Huawei has been far more aggressive designing and building 5G so its had to invent more 5G related solutions, so it has more 5G patents than any other entity. Which means by being an active builder, unlike Qualcom which emphasizes patents and outsources limited product production, Huawei is beating the US “we think for profit” model by putting product building first.
For the US to try to invalidate Huawei patents which are applied for in multiple international forums, China, India, others will counter by invalidating US patents, just as China is complying with the international system because its patent portfolio matches the rest of the world defensively.
Emerging 5G standards require Huawei patents, and all work on 5G standards requires working with Huawei.
Patents since circa 1980 have become a regulatory mess that both cost a lot of labor to get government monopoly power to cost competitors lots of labor to find substitutes to what’s mostly obvious. I remember the first patents on software which to we programmers seemed obvious, and likely not merely prior art, but common practice, but when coding rapidly and stealing from peers, having evidence of an exact date of code, it’s hard to invalidate a patent granted by an examiner who has not idea about the millions of lines of existing code, written with no thought to patents because they were “math”, and math couldn’t be patented. Chip circuit design is even more like math, but it’s now patented. A policy choice to both promote innovation by monopoly, and to win internationally by thinking, instead of making, given Asia could make with lower labor costs.
But China just put lots of workers into the patent monopoly game.
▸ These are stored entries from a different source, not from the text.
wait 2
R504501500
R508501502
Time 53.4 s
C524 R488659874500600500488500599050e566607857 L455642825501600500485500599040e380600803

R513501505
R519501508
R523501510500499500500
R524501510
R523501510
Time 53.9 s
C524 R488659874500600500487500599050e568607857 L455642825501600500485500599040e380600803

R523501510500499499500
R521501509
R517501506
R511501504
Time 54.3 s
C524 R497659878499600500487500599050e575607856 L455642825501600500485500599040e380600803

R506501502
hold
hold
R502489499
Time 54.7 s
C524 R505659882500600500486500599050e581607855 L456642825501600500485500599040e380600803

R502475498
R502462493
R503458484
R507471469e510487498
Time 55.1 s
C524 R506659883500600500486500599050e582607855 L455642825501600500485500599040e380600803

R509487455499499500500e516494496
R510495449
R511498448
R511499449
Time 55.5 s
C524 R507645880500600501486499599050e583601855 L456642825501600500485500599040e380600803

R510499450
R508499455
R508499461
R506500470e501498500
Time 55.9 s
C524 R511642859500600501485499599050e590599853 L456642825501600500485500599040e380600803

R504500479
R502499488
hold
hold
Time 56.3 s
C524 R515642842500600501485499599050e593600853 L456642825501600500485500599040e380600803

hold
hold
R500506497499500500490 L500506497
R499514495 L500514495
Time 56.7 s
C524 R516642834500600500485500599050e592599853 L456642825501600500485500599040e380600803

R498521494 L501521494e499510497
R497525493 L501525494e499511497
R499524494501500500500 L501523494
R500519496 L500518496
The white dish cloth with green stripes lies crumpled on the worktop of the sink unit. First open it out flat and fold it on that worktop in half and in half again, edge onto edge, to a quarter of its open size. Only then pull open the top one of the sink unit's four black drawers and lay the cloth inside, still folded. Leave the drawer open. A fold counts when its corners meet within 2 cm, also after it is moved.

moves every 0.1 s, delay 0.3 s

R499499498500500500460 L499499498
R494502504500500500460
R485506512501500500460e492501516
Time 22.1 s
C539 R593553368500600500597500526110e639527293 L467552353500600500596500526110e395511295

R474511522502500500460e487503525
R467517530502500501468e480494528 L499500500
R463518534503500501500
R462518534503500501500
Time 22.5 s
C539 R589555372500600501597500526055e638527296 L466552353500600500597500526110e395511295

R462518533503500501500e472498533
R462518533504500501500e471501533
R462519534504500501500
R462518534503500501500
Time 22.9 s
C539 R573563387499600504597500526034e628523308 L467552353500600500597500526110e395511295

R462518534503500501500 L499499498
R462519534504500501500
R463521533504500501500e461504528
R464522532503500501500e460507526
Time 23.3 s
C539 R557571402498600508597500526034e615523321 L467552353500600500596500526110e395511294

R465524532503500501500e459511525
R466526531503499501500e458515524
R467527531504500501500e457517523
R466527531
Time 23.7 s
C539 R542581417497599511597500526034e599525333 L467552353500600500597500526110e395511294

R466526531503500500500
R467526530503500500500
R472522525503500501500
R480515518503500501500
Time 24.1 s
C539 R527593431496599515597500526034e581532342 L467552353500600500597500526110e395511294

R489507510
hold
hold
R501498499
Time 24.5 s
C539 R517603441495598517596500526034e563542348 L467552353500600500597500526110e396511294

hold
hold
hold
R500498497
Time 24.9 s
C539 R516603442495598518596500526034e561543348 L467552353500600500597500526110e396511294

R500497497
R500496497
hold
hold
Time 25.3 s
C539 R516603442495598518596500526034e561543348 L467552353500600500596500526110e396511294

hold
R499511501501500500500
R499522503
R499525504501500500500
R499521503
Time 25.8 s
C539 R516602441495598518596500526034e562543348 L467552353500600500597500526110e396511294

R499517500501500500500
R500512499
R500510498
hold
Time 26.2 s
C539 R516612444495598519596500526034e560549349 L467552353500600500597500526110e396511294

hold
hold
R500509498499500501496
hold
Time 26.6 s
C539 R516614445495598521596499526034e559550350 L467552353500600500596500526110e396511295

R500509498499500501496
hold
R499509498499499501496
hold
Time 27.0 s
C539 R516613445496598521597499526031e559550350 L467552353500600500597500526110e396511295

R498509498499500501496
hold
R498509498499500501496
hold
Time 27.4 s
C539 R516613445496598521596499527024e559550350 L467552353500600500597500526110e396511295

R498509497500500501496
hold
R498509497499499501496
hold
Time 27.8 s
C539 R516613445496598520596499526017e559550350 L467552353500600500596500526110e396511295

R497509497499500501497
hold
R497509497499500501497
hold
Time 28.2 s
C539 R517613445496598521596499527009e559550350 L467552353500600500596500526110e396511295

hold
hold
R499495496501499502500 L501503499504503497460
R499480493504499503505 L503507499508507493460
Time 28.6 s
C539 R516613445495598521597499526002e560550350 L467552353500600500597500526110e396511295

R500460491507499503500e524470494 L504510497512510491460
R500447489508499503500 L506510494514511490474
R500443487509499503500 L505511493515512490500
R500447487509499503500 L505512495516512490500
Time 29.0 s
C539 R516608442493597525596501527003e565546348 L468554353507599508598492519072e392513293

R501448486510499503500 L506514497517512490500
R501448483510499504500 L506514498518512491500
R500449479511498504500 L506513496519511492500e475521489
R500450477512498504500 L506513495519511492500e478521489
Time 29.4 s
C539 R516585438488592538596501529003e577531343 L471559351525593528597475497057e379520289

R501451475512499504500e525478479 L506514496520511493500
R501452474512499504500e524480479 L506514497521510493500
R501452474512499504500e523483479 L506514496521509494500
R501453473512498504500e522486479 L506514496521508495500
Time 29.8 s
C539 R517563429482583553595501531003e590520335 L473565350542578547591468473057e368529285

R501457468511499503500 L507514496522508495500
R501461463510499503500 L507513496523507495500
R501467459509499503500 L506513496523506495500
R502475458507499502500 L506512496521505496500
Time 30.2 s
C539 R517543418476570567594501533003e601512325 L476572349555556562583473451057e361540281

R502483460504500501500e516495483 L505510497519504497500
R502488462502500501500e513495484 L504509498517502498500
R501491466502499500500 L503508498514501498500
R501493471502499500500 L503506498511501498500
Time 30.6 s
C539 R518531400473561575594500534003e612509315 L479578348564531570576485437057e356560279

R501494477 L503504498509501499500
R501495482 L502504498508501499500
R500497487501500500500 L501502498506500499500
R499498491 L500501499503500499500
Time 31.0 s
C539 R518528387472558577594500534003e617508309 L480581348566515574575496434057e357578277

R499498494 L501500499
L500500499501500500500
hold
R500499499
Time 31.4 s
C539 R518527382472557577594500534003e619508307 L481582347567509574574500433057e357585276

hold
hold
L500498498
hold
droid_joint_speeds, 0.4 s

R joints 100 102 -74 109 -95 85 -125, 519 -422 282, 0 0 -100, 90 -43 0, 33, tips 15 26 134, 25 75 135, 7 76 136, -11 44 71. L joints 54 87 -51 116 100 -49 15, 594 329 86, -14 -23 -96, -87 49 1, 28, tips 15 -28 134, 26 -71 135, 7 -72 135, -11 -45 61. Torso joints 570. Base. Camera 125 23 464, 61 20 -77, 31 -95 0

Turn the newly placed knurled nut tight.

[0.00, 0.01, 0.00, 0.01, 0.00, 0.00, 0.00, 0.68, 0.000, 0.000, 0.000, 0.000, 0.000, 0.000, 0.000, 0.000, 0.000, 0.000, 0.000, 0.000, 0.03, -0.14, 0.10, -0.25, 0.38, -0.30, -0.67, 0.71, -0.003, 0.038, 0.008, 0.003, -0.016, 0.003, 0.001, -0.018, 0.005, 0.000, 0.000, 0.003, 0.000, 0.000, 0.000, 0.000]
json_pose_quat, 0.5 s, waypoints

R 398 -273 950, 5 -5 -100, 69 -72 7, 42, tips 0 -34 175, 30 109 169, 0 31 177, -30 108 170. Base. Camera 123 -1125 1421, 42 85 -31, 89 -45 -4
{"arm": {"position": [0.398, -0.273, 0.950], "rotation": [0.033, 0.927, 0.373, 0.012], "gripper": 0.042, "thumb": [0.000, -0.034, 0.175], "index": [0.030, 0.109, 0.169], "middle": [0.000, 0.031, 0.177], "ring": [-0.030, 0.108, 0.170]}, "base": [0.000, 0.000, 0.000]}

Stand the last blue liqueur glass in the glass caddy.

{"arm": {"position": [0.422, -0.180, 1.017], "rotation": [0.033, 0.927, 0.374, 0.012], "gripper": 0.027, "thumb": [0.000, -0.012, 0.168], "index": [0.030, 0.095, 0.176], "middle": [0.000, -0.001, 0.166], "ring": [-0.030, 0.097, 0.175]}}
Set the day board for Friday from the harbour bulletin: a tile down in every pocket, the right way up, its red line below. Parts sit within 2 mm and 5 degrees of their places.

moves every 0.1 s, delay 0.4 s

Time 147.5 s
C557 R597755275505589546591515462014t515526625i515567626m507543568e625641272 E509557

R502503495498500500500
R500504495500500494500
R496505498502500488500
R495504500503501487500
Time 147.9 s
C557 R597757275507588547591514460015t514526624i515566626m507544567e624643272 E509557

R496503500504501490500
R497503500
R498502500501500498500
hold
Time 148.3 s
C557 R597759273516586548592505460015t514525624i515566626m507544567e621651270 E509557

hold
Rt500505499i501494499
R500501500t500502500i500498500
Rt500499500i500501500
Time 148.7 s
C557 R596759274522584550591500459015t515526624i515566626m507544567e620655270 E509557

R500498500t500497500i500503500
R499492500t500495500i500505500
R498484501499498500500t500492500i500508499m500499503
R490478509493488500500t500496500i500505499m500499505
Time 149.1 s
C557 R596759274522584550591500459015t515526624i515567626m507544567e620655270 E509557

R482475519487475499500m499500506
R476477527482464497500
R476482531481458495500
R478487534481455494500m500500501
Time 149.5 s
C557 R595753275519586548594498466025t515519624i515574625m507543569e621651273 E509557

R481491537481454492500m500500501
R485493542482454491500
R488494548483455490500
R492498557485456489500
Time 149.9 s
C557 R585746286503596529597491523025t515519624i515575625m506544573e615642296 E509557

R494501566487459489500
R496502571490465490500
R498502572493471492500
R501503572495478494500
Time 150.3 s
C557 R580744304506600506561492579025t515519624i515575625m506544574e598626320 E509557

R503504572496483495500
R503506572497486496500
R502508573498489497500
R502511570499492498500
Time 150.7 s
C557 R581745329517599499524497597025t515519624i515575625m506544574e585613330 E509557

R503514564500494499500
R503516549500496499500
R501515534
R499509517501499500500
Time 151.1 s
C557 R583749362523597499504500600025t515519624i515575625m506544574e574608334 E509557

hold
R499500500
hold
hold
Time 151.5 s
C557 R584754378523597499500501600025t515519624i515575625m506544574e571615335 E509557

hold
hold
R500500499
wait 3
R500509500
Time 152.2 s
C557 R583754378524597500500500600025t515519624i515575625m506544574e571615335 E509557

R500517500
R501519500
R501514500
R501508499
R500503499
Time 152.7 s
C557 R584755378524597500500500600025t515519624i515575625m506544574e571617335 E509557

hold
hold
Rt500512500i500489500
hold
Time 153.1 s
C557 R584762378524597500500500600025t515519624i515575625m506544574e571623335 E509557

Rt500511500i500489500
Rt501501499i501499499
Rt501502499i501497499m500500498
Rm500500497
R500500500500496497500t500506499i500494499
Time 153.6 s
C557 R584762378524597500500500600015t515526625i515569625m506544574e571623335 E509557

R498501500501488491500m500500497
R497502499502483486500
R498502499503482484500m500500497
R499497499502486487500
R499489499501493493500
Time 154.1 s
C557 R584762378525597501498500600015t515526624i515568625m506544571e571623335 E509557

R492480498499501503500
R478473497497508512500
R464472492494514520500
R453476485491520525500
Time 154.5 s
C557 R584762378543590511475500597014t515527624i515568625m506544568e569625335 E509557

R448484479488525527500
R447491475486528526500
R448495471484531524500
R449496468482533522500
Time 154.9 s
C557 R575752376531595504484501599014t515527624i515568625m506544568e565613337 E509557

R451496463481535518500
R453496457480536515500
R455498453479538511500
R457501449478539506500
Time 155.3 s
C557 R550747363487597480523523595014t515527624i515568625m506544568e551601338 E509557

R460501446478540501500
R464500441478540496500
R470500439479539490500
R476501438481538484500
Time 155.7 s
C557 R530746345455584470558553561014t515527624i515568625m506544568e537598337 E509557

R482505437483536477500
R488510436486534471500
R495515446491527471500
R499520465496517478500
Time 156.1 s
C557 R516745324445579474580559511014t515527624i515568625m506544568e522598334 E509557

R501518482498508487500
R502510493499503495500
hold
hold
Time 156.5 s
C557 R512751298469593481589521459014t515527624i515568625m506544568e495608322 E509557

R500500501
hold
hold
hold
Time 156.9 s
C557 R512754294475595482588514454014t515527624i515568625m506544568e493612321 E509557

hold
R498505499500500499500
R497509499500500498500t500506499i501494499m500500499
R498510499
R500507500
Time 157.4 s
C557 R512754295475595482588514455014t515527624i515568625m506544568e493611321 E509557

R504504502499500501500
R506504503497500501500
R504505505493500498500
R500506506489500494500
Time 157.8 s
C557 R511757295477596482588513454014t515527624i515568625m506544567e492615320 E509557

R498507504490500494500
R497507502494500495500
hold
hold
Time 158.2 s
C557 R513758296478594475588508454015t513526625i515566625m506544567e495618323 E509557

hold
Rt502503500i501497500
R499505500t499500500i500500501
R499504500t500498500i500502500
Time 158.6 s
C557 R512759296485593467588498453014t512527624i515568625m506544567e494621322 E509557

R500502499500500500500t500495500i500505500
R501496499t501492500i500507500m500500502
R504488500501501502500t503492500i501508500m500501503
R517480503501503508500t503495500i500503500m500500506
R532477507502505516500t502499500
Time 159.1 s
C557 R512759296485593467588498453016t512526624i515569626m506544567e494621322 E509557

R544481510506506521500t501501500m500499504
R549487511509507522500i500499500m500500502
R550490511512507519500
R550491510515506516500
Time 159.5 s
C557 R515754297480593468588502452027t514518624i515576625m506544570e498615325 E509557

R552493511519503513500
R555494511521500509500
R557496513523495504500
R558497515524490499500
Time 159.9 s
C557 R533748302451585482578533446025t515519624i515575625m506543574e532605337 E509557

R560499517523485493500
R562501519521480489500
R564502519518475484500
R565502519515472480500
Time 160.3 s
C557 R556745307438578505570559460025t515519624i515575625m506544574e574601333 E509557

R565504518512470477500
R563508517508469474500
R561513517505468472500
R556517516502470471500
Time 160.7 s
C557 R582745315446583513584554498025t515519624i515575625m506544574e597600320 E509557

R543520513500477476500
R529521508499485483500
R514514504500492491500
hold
Huawei is the Chinese firm with the aggressive founder who got his workers to play the game to win, starting years ago.
Thomas Hutcheson
Jun 24 2020 at 9:11am
You only have to look at the catastrophic gap between TIPS expectations and the Fed’s supposed inflation target of 2% PCE to see that the recession is mainly a demand shock, triggered by a supply shock, perhaps, but a demand shock.
Tom DeMeo
Jun 24 2020 at 10:08am
Is digital tech generally defensible against bad actors? No, it isn’t. We are building a world we cannot defend.
David Henderson
Jun 24 2020 at 10:19am
Is the Wisconsin thing in Chetty et al a typo? Wisconsin opened up well before Minnesota.
Scott Sumner
Jun 24 2020 at 12:13pm
I’m not sure. I got that from a news source, so it’s second hand. But it does match other findings, such as Denmark/Sweden.
LC
Jun 24 2020 at 12:48pm
A version of Raj Chetty’s presentation slide is here: https://bcf.princeton.edu/wp-content/uploads/2020/06/chetty.pdf
As I recall from the talk, the team chose Wisconsin and Minnesota because they were very similar economically and closed around the same time, but Minnesota had an earlier opening. The data is in page 63 of the presentation.
David Henderson
Jun 25 2020 at 2:16pm
The Wisconsin Supreme Court opened up Wisconsin on May 13. Minnesota opened up on May 18. Hopefully Chetty et al’s data are better on the other states.
Philo
Jun 24 2020 at 1:18pm
Assuming you yourself choose the titles for your blog posts, I must complain about your liking for the nationalist use of ‘we’. As the post makes clear, we aren’t shooting ourselves in the foot: The U.S. government is shooting the U.S. technology industry in the foot. The agent and the patient are not at all the same, a point obscured by nationalist language.
Aladin
Jun 28 2020 at 10:04pm
Its funny to see Scott accused of nationalism. A cursory glance would reveal he is anything but.